Prezydent Andrzej Duda zaangażował się w sprawę dalszych losów zdziczałego stada bydła z okolic Deszczna, którym przez kilka lat nie interesował się jego właściciel.
Większość zwierząt nie jest zarejestrowana, a całe stado od lat nie było badane przez lekarza weterynarii. Na mocy przepisów obowiązujących w Unii Europejskiej, zwierzęta które nie są nigdzie zarejestrowane, powinny zostać poddane utylizacji.

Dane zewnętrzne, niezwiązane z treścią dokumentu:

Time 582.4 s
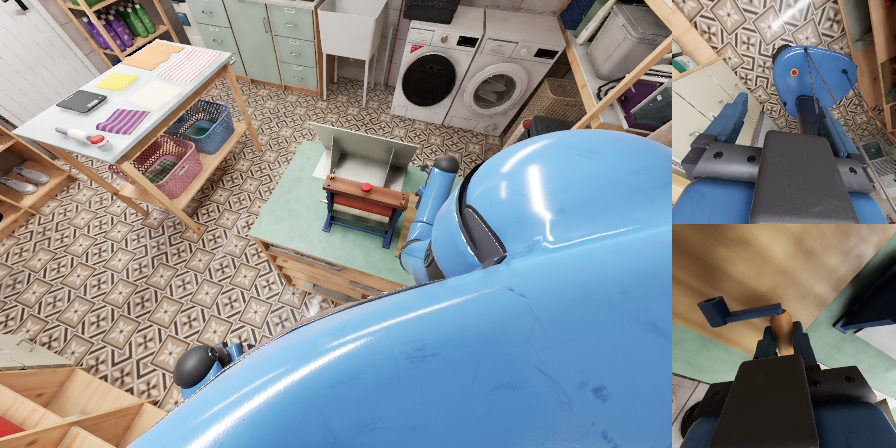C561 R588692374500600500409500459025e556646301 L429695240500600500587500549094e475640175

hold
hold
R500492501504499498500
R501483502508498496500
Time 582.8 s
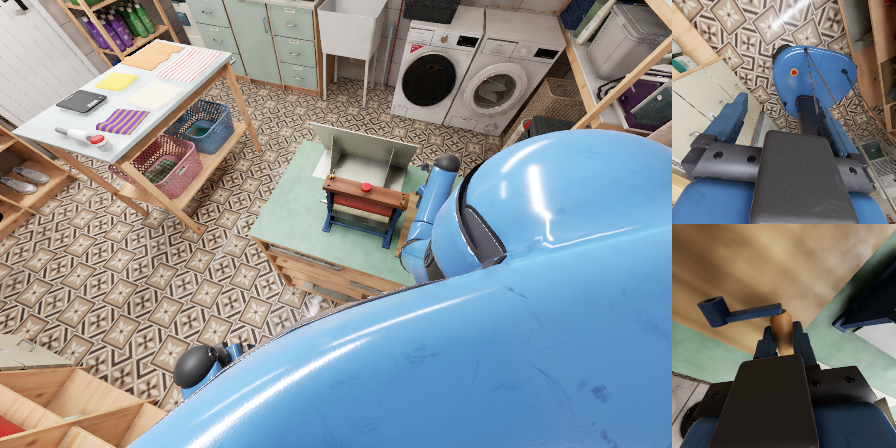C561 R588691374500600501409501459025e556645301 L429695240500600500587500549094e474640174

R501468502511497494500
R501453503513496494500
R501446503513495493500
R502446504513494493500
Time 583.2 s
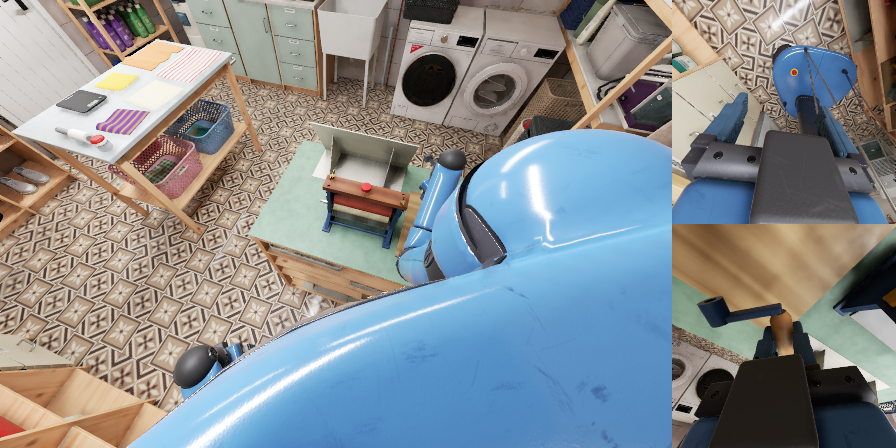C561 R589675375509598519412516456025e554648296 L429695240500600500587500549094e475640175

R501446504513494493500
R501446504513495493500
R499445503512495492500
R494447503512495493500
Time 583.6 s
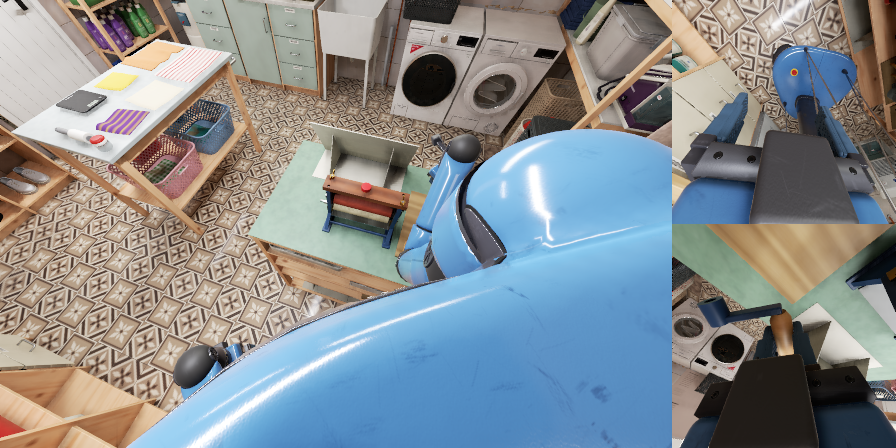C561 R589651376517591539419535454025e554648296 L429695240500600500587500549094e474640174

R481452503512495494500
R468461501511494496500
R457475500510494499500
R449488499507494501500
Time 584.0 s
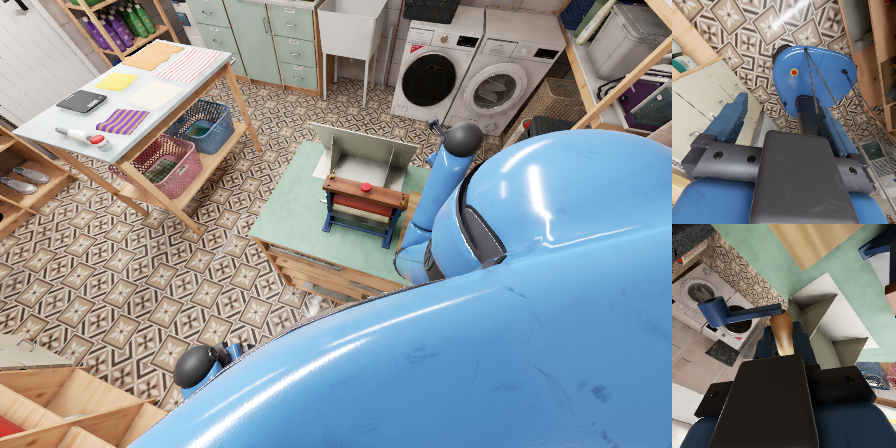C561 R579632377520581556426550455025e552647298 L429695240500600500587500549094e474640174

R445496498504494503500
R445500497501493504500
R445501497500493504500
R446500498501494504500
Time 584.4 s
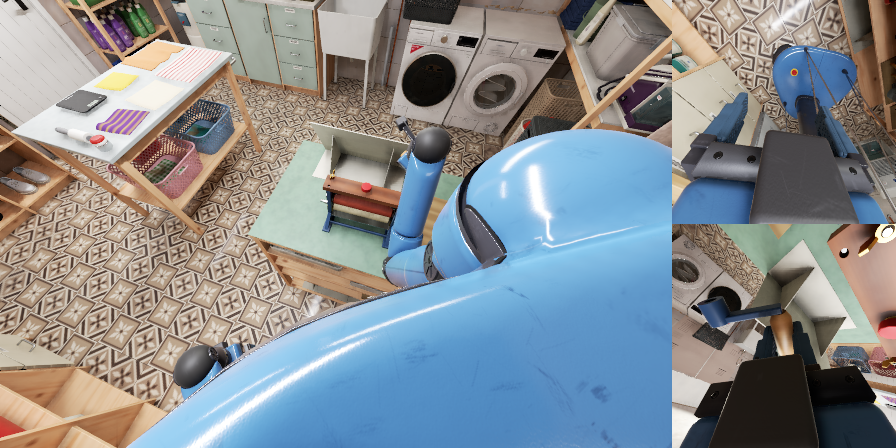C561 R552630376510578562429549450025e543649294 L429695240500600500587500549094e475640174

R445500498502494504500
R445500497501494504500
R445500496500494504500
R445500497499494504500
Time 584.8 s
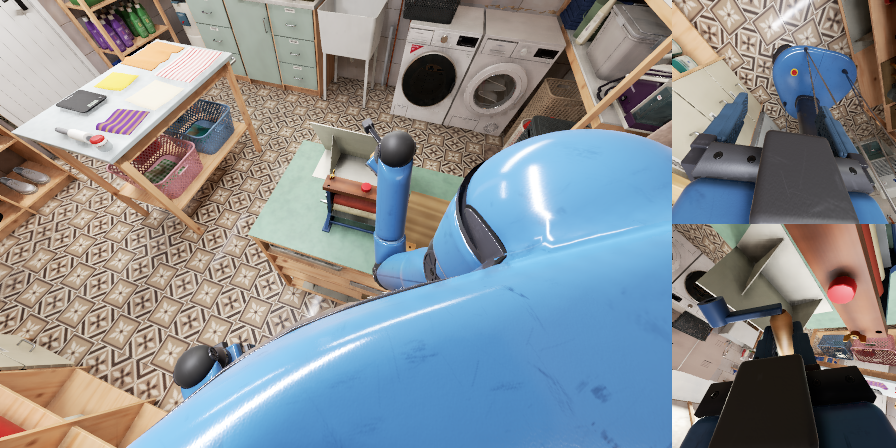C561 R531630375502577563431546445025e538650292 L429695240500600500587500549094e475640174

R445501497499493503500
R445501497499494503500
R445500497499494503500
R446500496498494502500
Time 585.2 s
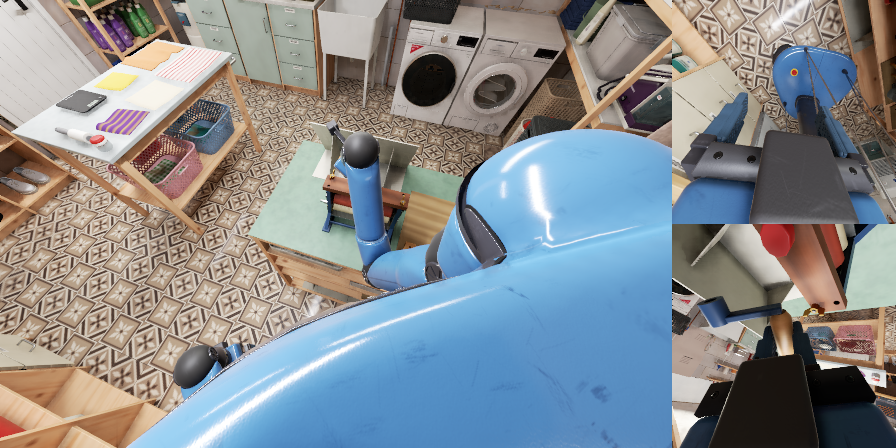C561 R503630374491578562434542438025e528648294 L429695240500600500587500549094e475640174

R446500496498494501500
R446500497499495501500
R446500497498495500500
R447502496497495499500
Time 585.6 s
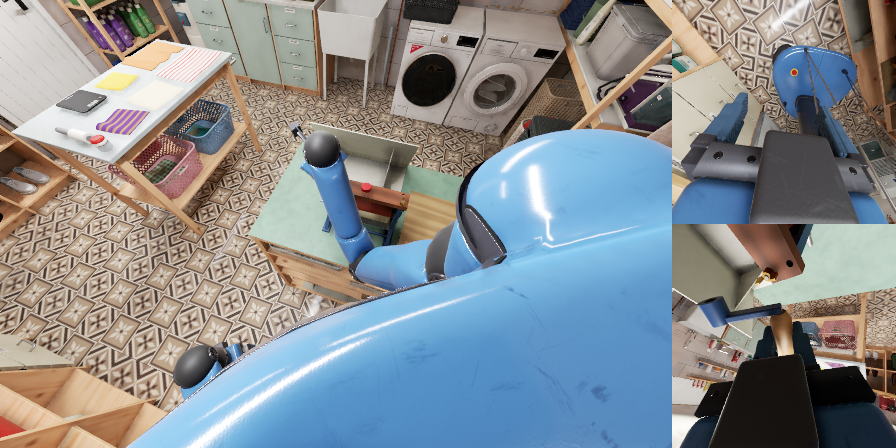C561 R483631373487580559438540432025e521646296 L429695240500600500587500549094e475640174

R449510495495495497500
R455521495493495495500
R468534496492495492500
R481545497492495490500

Powyższa decyzja została podjęta przez Powiatowego Lekarza Weterynarii w Gorzowie Wielkopolskim, a następnie została podtrzymana przez Głównego Lekarza Weterynarii.
Do sprawy odniósł się prezydent Andrzej Duda, zamieszczając poniższy wpis na Twitterze:
Minister Krzysztof Ardanowski oraz Główny Lek. Weterynarii Bogdan Konopka zapewnili mnie, że szukają szczęśliwego rozwiązania dla stada z Deszczna. Jestem pewien, że je znajdą, mimo, że przepisy UE nakazują zabić te zwierzęta. Polak potrafi! Trzymamy kciuki za stado z Deszczna
? Andrzej Duda (@AndrzejDuda) 28 maja 2019
Jednocześnie prezydent zadeklarował, że minister rolnictwa i rozwoju wsi, Jan Krzysztof Ardanowski, postara się znaleźć rozwiązanie w tej sprawie.
? Podjąłem decyzję, że stado zostanie odizolowane od innych zwierząt w państwowym gospodarstwie, które nie utrzymuje bydła. Zwierzęta nie będą ubite. Apeluję do organizacji broniących zwierzęta o szukanie środków na utrzymanie stada ? zadeklarował minister.